Wallace v. Commissioner

De Witt Wallace v. Commissioner. Lila Bell Wallace v. Commissioner.
Wallace v. Commissioner
Docket Nos. 1434, 1435.
United States Tax Court
1944 Tax Ct. Memo LEXIS 174; 3 T.C.M. (CCH) 718; T.C.M. (RIA) 44242;
July 20, 1944
*174 John D. Garrison, Esq., for the petitioners. Thomas B. Charshee, Esq., for the respondent.

KERN

Memorandum Findings of Fact and Opinion

Respondent determined deficiencies in petitioners' income tax for the years 1938 and 1939 as follows:

19381939
De Witt Wallace$11,092.60$8,978.72
Lila Bell Wallace9,033.657,266.47
The sole issue presented by the pleadings is whether respondent erred in including in petitioners' gross income for the taxable years the income of a certain trust carried by petitioners in 1935.

The facts were stipulated by the parties.

Findings of Fact

We find the facts to be as stipulated and incorporate herein by reference the stipulation and exhibits attached thereto. They are substantially as follows:

Petitioners are husband and wife residing at Mount Kisco, N. Y. They filed their income tax returns for the years 1938 and 1939 with the collector of internal revenue for the 14th district of New York.

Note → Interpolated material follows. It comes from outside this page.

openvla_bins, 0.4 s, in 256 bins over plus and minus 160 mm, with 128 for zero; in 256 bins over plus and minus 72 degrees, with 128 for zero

Petitioners are executives and stockholders of The Reader's Digest Association, Inc. At all times subsequent to December 27, 1935, they have been the record and beneficial owners of the entire authorized, issued and outstanding shares of common*175 stock of The Reader's Digest Association, Inc., with the exception of 250 shares, of which 125 shares were transferred by each of the petitioners on or about March 19, 1941, to two trusts (not here involved), one trust being created by each petitioner. Of the 5,000 shares of common stock De Witt originally owned 2,600 shares and Lila Bell Wallace originally owned 2,400 shares. The petitioners are two of the three duly qualified and acting directors of The Reader'sdigest Association, Inc.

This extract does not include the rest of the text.